Consider now the polynomial ${\displaystyle f(x)=(2x+1)^{2}-2=4x^{2}+4x-1}$. For any natural number ${\displaystyle n}$, all prime divisors of ${\displaystyle f(n)}$ are congruent to ${\displaystyle \pm 1{\pmod {8}}}$. However, ${\displaystyle f(n)}$ itself is ${\displaystyle -1}$ modulo ${\displaystyle 8}$, so ${\displaystyle f(n)}$ must have at least one prime divisor that is ${\displaystyle -1}$ modulo ${\displaystyle 8}$. By fact (3), there are infinitely many pairwise relatively prime values of ${\displaystyle f(n)}$, yielding infinitely many distinct primes that are ${\displaystyle -1}$ modulo ${\displaystyle 8}$.

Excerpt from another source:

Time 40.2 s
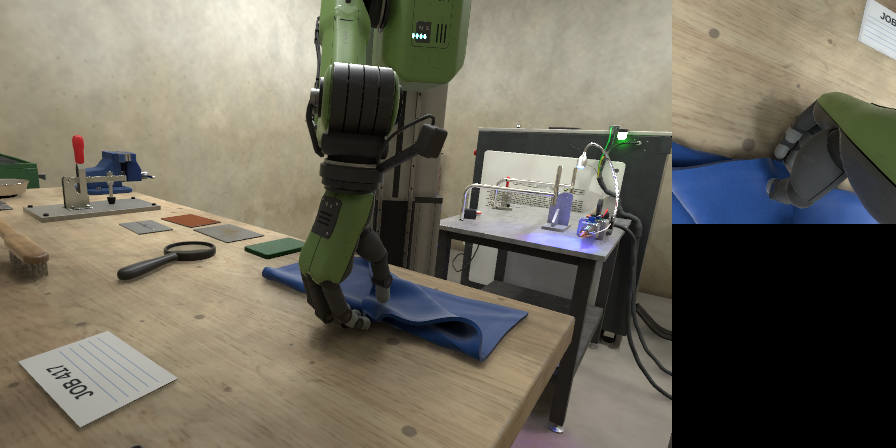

Congruence class of ${\displaystyle 3}$ modulo ${\displaystyle 8}$

By facts (1) and (2), we can deduce that ${\displaystyle -2}$ is a quadratic residue modulo ${\displaystyle p}$ if and only if ${\displaystyle p\equiv 1,3{\pmod {8}}}$. In particular, a prime ${\displaystyle p}$ can divide ${\displaystyle n^{2}+2}$ for some natural number ${\displaystyle n}$ if and only if ${\displaystyle p\equiv \pm 1{\pmod {8}}}$.

Consider now the polynomial ${\displaystyle f(x)=(2x+1)^{2}+2=4x^{2}+4x+1}$. For any natural number ${\displaystyle n}$, all prime divisors of ${\displaystyle f(n)}$ are congruent to ${\displaystyle 1,3{\pmod {8}}}$. However, ${\displaystyle f(n)}$ itself is ${\displaystyle 3}$ modulo ${\displaystyle 8}$, so ${\displaystyle f(n)}$ must have at least one prime divisor that is ${\displaystyle 3}$ modulo ${\displaystyle 8}$. By fact (3), there are infinitely many pairwise relatively prime values of ${\displaystyle f(n)}$, yielding infinitely many distinct primes that are ${\displaystyle 3}$ modulo ${\displaystyle 8}$.